How does Grief Counseling help You?

The Grief Counselor usually adopts a systematic approach to help the client confront, realize and adapt to grief. He helps by

The initial step includes the encouragement of a trusting relationship with the client. This helps to establish a protected and agreeable bond for the griever to openly share his true feelings and pain with the counselor.

The second step involves active listening. The client is offered a safe space to express his sentiments and emotions about a deceased loved one or a close relationship. Thus in a problematic relationship, the counselor may use an alternative approach to let out his feelings about the past.

The counselor will assist you in distinguishing your ways of dealing with stress and help you in replacing the unhealthy defense mechanisms to cope with it.  They will assist in identifying emotionally supportive networks and support systems in your own life that you can get to.  

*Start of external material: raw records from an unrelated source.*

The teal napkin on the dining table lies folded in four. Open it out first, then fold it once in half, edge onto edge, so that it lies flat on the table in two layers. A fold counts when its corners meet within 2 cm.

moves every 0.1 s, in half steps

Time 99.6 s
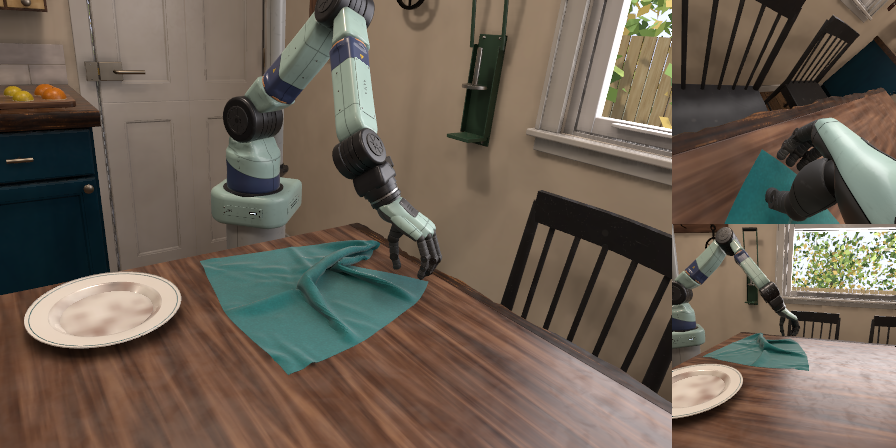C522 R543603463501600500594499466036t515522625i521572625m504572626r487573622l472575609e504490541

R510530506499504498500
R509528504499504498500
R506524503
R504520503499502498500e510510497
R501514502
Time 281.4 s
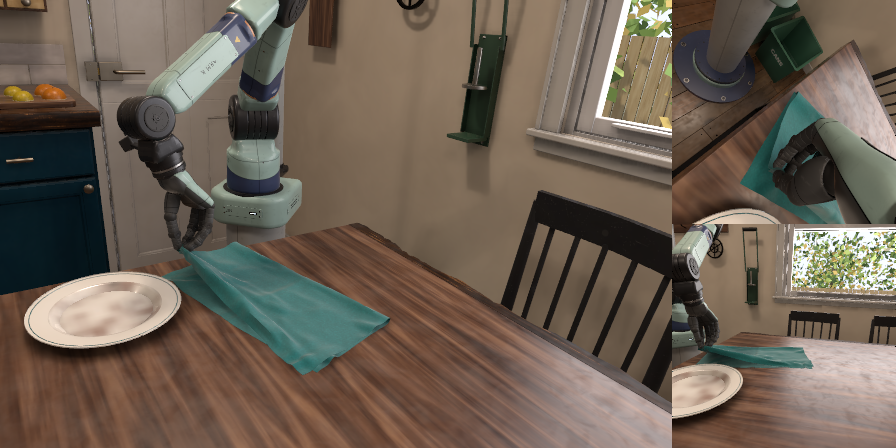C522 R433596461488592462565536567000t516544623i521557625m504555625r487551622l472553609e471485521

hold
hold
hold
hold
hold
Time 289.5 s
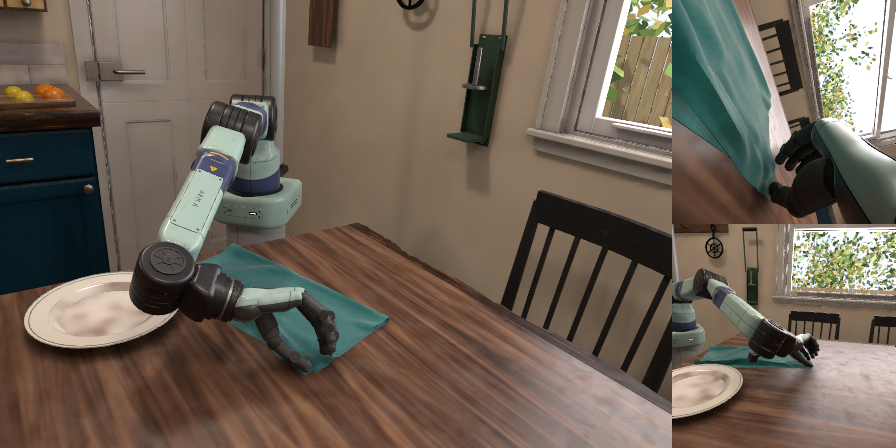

The counselor helps the mourner settle with the actual loss, and with the after-effects too. A severe loss can change you, and you may find yourself grieving even more or becoming hopeless, gloomy, and pessimistic as a result. The counselor in such circumstances helps you to restore your old and positive attributes in your personality

Grief advisors can help you put out sensible objectives in your day-to-day life and make plans that help keep you pushing ahead and getting back to ordinary errands while providing enough space to deal with grief.